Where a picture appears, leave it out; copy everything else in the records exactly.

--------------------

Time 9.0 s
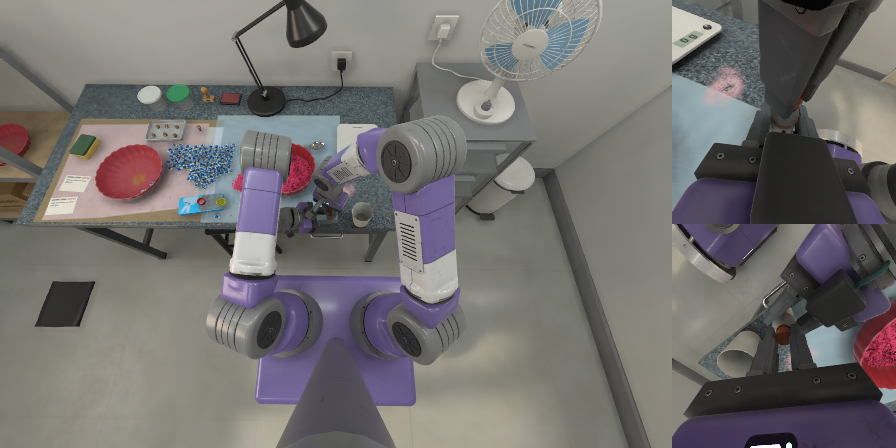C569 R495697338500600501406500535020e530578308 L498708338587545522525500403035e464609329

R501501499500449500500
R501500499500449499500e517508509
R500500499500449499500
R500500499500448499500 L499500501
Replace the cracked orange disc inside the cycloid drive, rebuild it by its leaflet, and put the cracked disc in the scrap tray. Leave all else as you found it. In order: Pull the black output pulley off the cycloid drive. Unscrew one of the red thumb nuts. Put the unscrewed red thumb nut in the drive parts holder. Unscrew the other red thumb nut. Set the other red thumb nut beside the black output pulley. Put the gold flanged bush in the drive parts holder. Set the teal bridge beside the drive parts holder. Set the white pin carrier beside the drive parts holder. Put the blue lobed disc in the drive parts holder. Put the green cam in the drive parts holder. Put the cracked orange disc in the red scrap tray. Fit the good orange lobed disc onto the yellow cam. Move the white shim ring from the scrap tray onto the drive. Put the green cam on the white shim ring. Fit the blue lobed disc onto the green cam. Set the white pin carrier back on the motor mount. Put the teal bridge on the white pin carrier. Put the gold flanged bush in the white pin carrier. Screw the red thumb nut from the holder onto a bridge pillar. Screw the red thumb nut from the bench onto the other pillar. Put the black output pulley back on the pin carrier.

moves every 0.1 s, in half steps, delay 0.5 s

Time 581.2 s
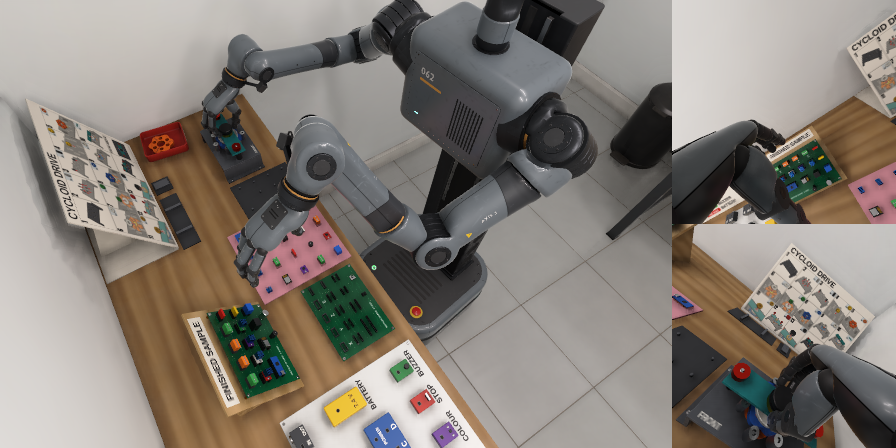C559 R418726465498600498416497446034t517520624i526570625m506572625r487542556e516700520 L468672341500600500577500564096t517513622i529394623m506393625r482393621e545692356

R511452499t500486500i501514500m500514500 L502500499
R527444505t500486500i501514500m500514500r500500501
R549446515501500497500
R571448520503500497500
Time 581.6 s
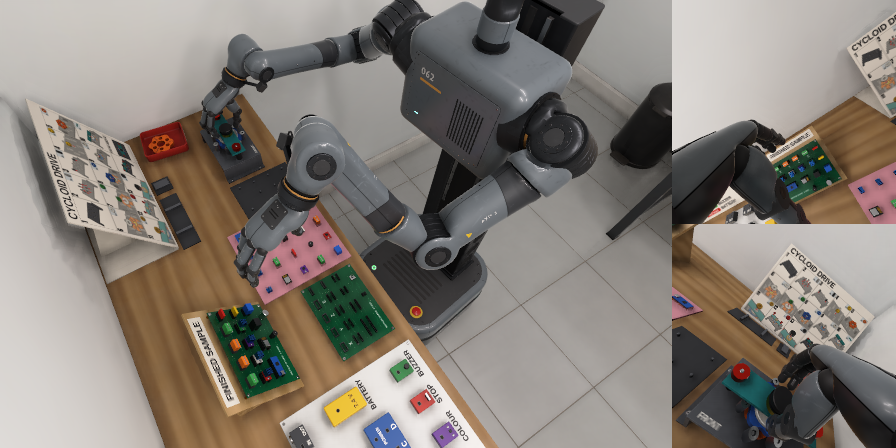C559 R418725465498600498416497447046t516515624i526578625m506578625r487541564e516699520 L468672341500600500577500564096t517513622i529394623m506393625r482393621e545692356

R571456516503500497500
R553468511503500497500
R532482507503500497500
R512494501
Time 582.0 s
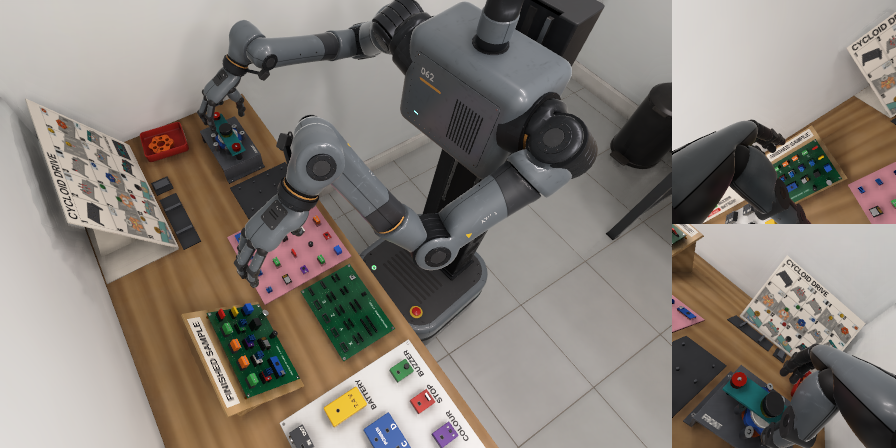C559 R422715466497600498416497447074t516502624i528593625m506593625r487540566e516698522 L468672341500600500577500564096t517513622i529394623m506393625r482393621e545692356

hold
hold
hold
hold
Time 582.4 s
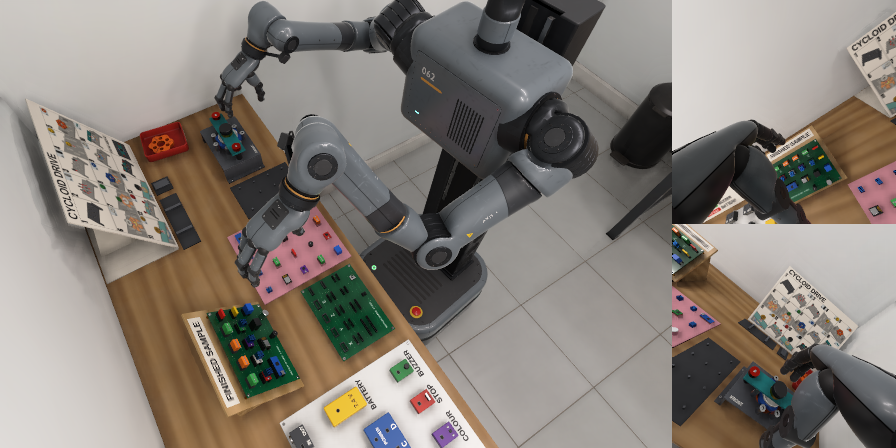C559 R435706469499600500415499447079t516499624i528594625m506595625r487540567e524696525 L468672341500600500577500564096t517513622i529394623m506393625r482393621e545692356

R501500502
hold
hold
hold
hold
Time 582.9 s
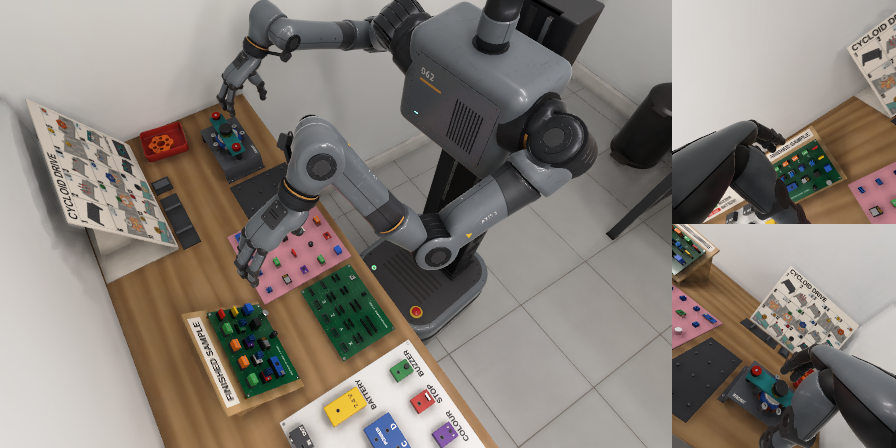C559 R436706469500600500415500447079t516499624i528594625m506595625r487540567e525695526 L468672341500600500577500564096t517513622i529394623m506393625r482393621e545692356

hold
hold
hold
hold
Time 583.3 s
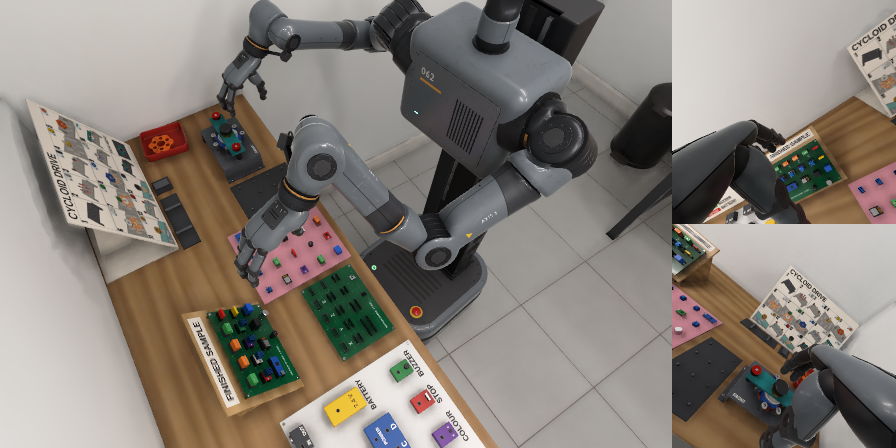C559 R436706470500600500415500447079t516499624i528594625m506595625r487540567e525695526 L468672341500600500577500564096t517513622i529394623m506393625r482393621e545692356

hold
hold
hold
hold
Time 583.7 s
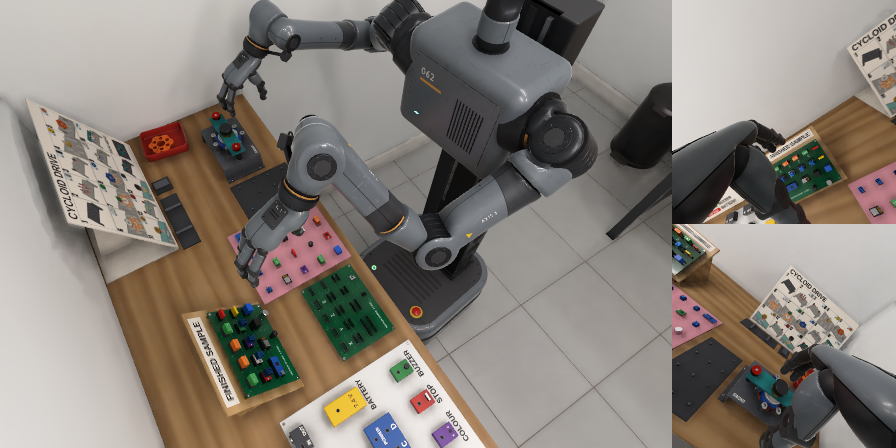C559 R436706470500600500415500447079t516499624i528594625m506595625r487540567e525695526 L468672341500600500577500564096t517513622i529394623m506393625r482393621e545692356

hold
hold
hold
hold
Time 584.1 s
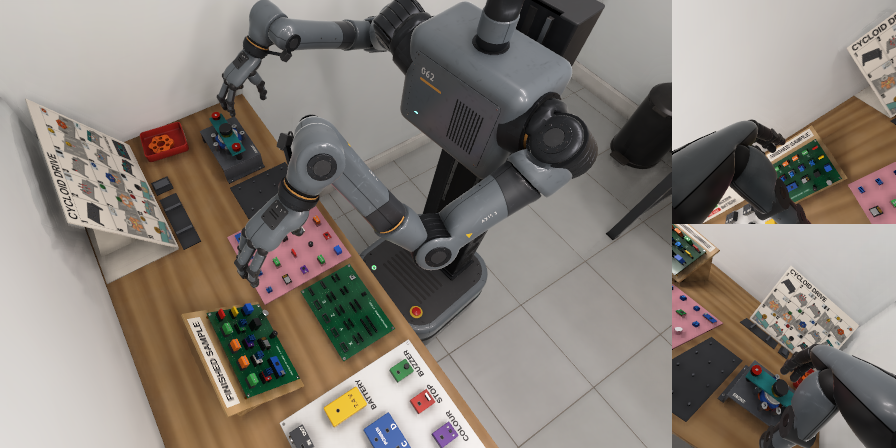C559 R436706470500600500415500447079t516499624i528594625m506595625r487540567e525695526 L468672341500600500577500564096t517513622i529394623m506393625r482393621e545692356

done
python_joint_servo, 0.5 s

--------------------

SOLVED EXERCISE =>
Time 9.0 s
C569 R495697338500600501406500535020e530578308 L498708338587545522525500403035e464609329

R501501499500449500500
R501500499500449499500e517508509
R500500499500449499500
R500500499500448499500 L499500501
Replace the cracked orange disc inside the cycloid drive, rebuild it by its leaflet, and put the cracked disc in the scrap tray. Leave all else as you found it. In order: Pull the black output pulley off the cycloid drive. Unscrew one of the red thumb nuts. Put the unscrewed red thumb nut in the drive parts holder. Unscrew the other red thumb nut. Set the other red thumb nut beside the black output pulley. Put the gold flanged bush in the drive parts holder. Set the teal bridge beside the drive parts holder. Set the white pin carrier beside the drive parts holder. Put the blue lobed disc in the drive parts holder. Put the green cam in the drive parts holder. Put the cracked orange disc in the red scrap tray. Fit the good orange lobed disc onto the yellow cam. Move the white shim ring from the scrap tray onto the drive. Put the green cam on the white shim ring. Fit the blue lobed disc onto the green cam. Set the white pin carrier back on the motor mount. Put the teal bridge on the white pin carrier. Put the gold flanged bush in the white pin carrier. Screw the red thumb nut from the holder onto a bridge pillar. Screw the red thumb nut from the bench onto the other pillar. Put the black output pulley back on the pin carrier.

moves every 0.1 s, in half steps, delay 0.5 s

Time 581.2 s
C559 R418726465498600498416497446034t517520624i526570625m506572625r487542556e516700520 L468672341500600500577500564096t517513622i529394623m506393625r482393621e545692356

R511452499t500486500i501514500m500514500 L502500499
R527444505t500486500i501514500m500514500r500500501
R549446515501500497500
R571448520503500497500
Time 581.6 s
C559 R418725465498600498416497447046t516515624i526578625m506578625r487541564e516699520 L468672341500600500577500564096t517513622i529394623m506393625r482393621e545692356

R571456516503500497500
R553468511503500497500
R532482507503500497500
R512494501
Time 582.0 s
C559 R422715466497600498416497447074t516502624i528593625m506593625r487540566e516698522 L468672341500600500577500564096t517513622i529394623m506393625r482393621e545692356

hold
hold
hold
hold
Time 582.4 s
C559 R435706469499600500415499447079t516499624i528594625m506595625r487540567e524696525 L468672341500600500577500564096t517513622i529394623m506393625r482393621e545692356

R501500502
hold
hold
hold
hold
Time 582.9 s
C559 R436706469500600500415500447079t516499624i528594625m506595625r487540567e525695526 L468672341500600500577500564096t517513622i529394623m506393625r482393621e545692356

hold
hold
hold
hold
Time 583.3 s
C559 R436706470500600500415500447079t516499624i528594625m506595625r487540567e525695526 L468672341500600500577500564096t517513622i529394623m506393625r482393621e545692356

hold
hold
hold
hold
Time 583.7 s
C559 R436706470500600500415500447079t516499624i528594625m506595625r487540567e525695526 L468672341500600500577500564096t517513622i529394623m506393625r482393621e545692356

hold
hold
hold
hold
Time 584.1 s
C559 R436706470500600500415500447079t516499624i528594625m506595625r487540567e525695526 L468672341500600500577500564096t517513622i529394623m506393625r482393621e545692356

done
python_joint_servo, 0.5 s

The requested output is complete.